Use of Estimates Use of Estimates: The preparation of consolidated financial statements in conformity with U.S. GAAP requires that we make certain estimates and assumptions that affect the amounts reported in the consolidated financial statements and accompanying notes. Significant estimates in these consolidated financial statements include, among others, estimates of future cash flows associated with assets, potential asset impairments, useful lives and residual values of long-lived assets used in determining depreciation and amortization, net realizable value of inventories, accruals for trade marketing and merchandising programs, income taxes, and discount rates and other assumptions used in determining defined benefit pension and other postretirement benefit expenses. Actual results could differ from these estimates.
Cash and Cash Equivalents Cash and Cash Equivalents: We consider all short-term, highly-liquid investments with an original maturity of three months or less when purchased to be cash equivalents. Based on the short-term nature of these assets, carrying value approximates fair value. Cash equivalents within cash and cash equivalents in the Consolidated Balance Sheets were $294.5 and $300.2 at April 30, 2021 and 2020, respectively.
Revenue Recognition
Revenue Recognition: Most of our revenue is derived from the sale of food and beverage products to food retailers, online retailers, and foodservice distributors and operators. We recognize revenue when obligations under the terms of a contract with a customer have been satisfied. This occurs when control of our products transfers, which typically takes place upon delivery to or pick up by the customer. Amounts due from our customers are classified as trade receivables in the Consolidated Balance Sheets and require payment on a short-term basis.
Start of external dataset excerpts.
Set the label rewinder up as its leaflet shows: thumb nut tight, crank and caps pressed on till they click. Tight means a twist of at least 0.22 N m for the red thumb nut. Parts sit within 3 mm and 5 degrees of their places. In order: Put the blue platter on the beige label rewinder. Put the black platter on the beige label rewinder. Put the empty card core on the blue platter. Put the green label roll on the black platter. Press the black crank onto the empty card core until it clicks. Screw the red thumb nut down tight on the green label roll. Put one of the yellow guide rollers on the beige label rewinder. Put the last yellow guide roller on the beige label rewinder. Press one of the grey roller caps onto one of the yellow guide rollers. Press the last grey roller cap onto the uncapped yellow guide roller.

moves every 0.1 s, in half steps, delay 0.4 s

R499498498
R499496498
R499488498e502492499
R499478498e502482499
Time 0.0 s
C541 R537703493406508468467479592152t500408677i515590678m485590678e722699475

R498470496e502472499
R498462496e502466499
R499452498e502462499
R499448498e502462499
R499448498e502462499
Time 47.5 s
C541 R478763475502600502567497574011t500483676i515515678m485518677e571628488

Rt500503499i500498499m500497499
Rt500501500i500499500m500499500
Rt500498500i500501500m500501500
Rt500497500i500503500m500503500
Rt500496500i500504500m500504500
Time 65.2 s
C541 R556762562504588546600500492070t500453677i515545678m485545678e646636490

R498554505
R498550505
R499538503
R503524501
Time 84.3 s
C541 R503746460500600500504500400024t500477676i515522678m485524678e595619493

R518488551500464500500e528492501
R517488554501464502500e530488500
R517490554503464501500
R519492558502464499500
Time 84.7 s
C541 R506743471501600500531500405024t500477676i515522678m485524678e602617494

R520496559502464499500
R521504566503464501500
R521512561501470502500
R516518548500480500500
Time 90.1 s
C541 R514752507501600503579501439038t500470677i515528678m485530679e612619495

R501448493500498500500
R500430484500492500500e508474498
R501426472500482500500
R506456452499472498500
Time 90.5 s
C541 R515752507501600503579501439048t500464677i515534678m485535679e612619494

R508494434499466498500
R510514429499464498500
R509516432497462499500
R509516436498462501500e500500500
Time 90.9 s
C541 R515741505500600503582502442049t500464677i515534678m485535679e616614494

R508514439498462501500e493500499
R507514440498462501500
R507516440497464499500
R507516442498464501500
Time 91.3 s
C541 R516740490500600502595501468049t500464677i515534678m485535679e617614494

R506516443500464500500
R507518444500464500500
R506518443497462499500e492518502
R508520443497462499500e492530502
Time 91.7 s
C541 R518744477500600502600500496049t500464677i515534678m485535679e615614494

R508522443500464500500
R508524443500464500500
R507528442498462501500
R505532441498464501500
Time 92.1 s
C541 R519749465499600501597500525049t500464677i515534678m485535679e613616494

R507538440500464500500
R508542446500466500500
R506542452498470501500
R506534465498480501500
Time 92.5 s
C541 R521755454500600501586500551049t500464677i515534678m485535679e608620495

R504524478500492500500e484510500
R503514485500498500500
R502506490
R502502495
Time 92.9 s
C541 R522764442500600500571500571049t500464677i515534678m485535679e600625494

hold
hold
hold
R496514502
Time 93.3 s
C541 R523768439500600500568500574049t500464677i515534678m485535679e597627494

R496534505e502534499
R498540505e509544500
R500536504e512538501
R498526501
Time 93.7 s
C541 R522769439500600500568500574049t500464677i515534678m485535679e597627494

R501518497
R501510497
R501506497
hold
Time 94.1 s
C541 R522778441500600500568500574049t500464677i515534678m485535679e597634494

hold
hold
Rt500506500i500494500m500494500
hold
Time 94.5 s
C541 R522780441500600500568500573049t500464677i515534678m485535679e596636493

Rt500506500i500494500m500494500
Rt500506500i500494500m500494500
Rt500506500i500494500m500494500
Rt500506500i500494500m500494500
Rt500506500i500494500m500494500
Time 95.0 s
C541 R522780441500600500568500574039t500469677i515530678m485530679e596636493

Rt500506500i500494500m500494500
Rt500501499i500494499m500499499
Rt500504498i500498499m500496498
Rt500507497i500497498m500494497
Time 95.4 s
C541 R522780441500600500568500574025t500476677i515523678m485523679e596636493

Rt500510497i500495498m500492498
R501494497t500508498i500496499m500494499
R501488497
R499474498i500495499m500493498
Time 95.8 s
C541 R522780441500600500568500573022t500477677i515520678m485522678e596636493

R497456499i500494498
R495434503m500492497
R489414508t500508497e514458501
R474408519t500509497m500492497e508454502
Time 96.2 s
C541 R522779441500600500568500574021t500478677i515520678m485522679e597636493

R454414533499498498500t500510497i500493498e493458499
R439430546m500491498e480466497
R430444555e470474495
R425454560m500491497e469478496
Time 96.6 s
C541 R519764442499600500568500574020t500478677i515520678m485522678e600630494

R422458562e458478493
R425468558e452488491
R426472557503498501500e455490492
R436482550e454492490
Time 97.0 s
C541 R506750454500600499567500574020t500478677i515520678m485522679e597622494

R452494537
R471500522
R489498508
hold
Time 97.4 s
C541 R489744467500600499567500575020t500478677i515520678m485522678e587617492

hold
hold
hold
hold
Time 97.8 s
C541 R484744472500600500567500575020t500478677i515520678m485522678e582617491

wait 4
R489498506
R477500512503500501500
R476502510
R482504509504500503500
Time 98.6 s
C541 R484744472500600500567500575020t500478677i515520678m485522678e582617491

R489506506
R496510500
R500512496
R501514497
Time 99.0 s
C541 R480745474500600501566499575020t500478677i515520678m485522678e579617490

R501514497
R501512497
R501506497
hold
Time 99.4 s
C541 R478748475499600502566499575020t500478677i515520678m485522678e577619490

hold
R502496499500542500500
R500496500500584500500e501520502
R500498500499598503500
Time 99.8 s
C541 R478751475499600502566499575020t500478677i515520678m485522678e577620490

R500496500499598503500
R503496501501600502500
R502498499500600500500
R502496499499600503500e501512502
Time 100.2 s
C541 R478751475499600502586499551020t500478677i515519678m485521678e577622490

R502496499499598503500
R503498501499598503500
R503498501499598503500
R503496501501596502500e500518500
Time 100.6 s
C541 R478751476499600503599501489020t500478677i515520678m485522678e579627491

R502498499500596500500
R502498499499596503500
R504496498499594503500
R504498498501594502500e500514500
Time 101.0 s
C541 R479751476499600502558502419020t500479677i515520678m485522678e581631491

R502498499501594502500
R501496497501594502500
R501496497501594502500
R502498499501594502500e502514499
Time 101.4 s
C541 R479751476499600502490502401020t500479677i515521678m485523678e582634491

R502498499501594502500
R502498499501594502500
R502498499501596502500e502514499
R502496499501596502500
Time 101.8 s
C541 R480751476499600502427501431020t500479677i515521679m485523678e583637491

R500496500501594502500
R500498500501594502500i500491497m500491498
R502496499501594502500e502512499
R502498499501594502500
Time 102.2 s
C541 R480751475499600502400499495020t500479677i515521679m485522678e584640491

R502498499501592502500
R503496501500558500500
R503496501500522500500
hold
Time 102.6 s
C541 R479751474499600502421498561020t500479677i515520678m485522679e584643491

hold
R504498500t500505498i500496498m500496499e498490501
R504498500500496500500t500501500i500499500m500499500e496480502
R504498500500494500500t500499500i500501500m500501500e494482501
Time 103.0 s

Transaction price is based on the list price included in our published price list, which is then reduced by the estimated impact of variable consideration, such as trade marketing and merchandising programs, discounts, unsaleable product allowances, returns, and similar items, in the same period that the revenue is recognized. To estimate the impact of these costs, we consider customer contract provisions, historical data, and our current expectations.
Our trade marketing and merchandising programs consist of various promotional activities conducted through retail, distributors, or directly with consumers, including in-store display and product placement programs, price discounts, coupons, and other similar activities. We regularly review and revise, when we deem necessary, estimates of costs for these promotional programs based on estimates of what will be redeemed by retail, distributors, or consumers. These estimates are made using various techniques, including historical data on performance of similar promotional programs. Differences between estimated expenditures and actual performance are recognized as a change in estimate in a subsequent period. During 2021, 2020, and 2019, subsequent period adjustments were less than 2 percent of both consolidated pre-tax income and cash provided by operating activities. Total promotional expenditures, including amounts classified as a reduction of sales, represented 39 percent of net sales in both 2021 and 2020, and 36 percent of net sales in 2019.
For revenue disaggregated by reportable segment, geographical region, and product category, see Note 5: Reportable Segments.
Shipping and Handling Costs Shipping and Handling Costs: Transportation costs included in cost of products sold relate to the costs incurred to ship our products. Distribution costs are included in SD&A expenses and primarily relate to the warehousing costs incurred to store our products. Total distribution costs recorded within SD&A were $281.8, $286.4, and $266.6 in 2021, 2020, and 2019, respectively.
Advertising Expense Advertising Expense: Advertising costs are expensed as incurred. Advertising expense was $224.4, $198.6, and $237.5 in 2021, 2020, and 2019, respectively.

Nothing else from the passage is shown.